In Rust edition 2024, `gen` is a reserved keyword. Any serde field or enum variant named `gen` will fail to compile. Use `r#gen` as the Rust identifier and `#[serde(rename)]` to preserve the wire format name.

```rust
// BAD — fails to compile on edition 2024
#[derive(Serialize, Deserialize)]
struct Model {
    gen: u32,
}

// GOOD — compiles on edition 2024, wire format unchanged
#[derive(Serialize, Deserialize)]
struct Model {
    #[serde(rename = "gen")]
    r#gen: u32,
}

// GOOD — enum variant
#[derive(Serialize, Deserialize)]
enum Phase {
    #[serde(rename = "gen")]
    Generation,
    Evaluation,
}
```

This also applies to `#[serde(alias = "gen")]` — the alias string is fine, but the Rust identifier must use `r#gen`.

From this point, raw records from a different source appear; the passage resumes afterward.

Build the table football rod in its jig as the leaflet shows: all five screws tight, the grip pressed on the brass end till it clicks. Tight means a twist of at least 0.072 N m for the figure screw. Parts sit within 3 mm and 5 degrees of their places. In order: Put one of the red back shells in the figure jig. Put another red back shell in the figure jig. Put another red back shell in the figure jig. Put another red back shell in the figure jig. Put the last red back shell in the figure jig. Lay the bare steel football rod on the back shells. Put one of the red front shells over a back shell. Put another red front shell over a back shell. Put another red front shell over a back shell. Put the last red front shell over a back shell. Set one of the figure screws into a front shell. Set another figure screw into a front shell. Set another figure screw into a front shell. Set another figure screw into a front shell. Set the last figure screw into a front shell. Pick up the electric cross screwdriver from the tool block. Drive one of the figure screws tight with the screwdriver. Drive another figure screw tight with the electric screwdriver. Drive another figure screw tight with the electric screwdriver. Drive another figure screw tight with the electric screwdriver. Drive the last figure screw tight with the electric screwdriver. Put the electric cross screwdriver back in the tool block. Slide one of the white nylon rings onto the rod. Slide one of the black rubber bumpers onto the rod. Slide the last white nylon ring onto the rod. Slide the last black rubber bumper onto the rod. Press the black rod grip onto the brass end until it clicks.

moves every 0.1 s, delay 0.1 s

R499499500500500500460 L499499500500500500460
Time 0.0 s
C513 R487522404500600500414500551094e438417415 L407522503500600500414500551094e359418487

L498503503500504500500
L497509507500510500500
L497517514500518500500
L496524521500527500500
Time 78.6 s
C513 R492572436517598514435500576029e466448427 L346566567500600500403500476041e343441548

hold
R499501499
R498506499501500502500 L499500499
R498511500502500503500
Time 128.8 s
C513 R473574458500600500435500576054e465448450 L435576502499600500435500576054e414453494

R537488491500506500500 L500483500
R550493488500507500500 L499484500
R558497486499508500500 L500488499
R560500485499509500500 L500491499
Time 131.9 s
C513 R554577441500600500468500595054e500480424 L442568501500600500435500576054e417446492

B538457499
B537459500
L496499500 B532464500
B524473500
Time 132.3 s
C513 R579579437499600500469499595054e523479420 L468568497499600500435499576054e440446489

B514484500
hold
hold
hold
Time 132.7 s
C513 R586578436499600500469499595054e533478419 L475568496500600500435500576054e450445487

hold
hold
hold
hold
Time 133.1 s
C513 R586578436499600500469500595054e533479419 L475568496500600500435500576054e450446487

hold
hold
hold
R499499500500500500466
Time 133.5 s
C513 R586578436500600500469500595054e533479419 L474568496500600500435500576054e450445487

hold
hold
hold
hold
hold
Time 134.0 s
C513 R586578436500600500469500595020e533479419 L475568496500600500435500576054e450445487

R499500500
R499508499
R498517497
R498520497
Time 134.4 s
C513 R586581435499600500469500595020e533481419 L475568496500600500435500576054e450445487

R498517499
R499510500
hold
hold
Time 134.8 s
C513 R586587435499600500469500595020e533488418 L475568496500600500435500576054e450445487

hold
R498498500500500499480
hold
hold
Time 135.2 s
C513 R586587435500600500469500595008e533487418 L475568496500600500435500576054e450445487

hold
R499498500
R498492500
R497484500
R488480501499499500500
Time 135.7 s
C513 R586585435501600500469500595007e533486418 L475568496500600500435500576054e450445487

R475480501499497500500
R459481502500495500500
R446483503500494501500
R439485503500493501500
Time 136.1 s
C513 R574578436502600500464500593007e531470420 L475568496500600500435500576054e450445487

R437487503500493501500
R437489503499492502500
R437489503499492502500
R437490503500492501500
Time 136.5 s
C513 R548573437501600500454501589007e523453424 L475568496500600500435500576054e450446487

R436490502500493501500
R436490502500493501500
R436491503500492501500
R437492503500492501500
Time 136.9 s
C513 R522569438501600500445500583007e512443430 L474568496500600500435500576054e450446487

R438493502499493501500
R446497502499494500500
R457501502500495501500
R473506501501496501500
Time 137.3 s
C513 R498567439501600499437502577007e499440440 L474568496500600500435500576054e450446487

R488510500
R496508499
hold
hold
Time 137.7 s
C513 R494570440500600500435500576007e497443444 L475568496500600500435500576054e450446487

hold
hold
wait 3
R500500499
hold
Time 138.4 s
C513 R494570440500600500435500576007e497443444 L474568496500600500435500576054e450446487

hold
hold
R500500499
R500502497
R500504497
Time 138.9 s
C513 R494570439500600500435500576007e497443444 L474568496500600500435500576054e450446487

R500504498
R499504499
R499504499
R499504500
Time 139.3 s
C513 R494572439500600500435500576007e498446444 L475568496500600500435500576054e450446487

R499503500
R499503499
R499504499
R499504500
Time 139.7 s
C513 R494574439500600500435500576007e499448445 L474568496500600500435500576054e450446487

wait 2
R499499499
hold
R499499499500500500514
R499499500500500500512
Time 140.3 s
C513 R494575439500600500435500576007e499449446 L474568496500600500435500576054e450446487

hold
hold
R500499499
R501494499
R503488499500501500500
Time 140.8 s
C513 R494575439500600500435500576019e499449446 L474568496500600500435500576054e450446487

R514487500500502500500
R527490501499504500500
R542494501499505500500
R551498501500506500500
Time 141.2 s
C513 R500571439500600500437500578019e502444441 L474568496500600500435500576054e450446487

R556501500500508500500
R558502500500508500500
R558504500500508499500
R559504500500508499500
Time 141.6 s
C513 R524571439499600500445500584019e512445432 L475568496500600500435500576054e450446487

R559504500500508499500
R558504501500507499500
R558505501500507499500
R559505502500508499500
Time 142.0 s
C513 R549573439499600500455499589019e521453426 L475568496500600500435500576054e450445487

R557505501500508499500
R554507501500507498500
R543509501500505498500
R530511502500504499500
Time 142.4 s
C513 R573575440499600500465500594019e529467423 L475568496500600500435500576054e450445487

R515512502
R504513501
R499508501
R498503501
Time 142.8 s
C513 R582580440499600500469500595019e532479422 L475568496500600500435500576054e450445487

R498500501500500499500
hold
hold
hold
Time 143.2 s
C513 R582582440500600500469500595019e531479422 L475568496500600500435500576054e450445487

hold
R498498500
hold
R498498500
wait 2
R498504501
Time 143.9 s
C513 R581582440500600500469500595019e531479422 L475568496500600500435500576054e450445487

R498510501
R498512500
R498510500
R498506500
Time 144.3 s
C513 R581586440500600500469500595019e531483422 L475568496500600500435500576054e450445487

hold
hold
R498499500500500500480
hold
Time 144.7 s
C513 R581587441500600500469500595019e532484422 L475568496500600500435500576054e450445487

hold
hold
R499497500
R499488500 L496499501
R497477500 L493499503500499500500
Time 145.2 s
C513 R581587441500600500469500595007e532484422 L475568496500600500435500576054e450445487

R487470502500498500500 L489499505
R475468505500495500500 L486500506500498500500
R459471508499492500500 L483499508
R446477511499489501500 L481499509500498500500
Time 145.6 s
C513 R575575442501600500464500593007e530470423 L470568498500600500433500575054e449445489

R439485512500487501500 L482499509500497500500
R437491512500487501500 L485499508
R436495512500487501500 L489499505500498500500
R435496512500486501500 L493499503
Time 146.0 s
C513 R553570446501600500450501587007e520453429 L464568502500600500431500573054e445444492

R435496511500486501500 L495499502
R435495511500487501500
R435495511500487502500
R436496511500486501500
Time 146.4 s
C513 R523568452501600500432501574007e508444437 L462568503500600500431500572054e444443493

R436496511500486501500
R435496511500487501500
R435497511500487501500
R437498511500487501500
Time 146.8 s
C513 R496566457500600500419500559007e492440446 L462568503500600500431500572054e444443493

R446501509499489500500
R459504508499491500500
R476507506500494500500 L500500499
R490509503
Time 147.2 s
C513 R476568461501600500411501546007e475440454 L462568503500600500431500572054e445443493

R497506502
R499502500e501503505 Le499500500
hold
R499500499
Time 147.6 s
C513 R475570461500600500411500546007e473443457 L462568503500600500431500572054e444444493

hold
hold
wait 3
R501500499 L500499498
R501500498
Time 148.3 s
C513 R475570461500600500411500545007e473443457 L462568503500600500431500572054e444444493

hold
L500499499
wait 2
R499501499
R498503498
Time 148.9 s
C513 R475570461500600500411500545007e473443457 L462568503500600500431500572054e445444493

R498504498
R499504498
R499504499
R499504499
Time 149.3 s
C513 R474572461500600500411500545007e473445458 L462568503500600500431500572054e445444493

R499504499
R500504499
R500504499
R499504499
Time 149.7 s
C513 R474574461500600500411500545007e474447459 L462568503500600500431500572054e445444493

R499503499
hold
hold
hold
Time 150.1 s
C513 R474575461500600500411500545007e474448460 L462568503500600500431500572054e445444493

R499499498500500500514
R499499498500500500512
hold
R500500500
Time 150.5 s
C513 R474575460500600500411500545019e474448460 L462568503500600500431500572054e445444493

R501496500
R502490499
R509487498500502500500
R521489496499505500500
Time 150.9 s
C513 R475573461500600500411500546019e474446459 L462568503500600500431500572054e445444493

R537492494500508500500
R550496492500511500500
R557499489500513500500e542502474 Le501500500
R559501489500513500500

## Edition 2024: `#[expect]` for Serde-Only Fields

Fields that exist solely for deserialization (e.g., skipped during serialization) may trigger unused warnings. Prefer `#[expect(dead_code)]` over `#[allow(dead_code)]` — it warns you when the suppression becomes unnecessary.

```rust
// BAD — allow stays forever even if the field becomes used
#[allow(dead_code)]
#[serde(skip_serializing)]
legacy_id: Option<String>,

// GOOD — expect warns when suppression is no longer needed
#[expect(dead_code)]
#[serde(skip_serializing)]
legacy_id: Option<String>,
```

## Database Type Alignment

When types are used with both serde and sqlx, keep representations consistent:

```rust
#[derive(Debug, Clone, Serialize, Deserialize, sqlx::Type)]
#[serde(rename_all = "snake_case")]
#[sqlx(type_name = "varchar", rename_all = "snake_case")]
pub enum Status {
    Pending,
    InProgress,
    Complete,
}
```

Both serde and sqlx will use `"pending"`, `"in_progress"`, `"complete"`. Mismatched casing between the two causes bugs that are hard to trace.

## Review Questions

1. Is the enum tagging strategy explicit and appropriate for the wire format?
2. Is `rename_all` consistent across related types?
3. Are optional fields using `skip_serializing_if` for clean output?
4. Does `#[serde(flatten)]` risk field name collisions?
5. Do serde and sqlx enum representations match?
6. Are any fields or variants named `gen` (edition 2024 reserved keyword)?
7. Are lint suppressions on serde-only fields using `#[expect]` instead of `#[allow]`?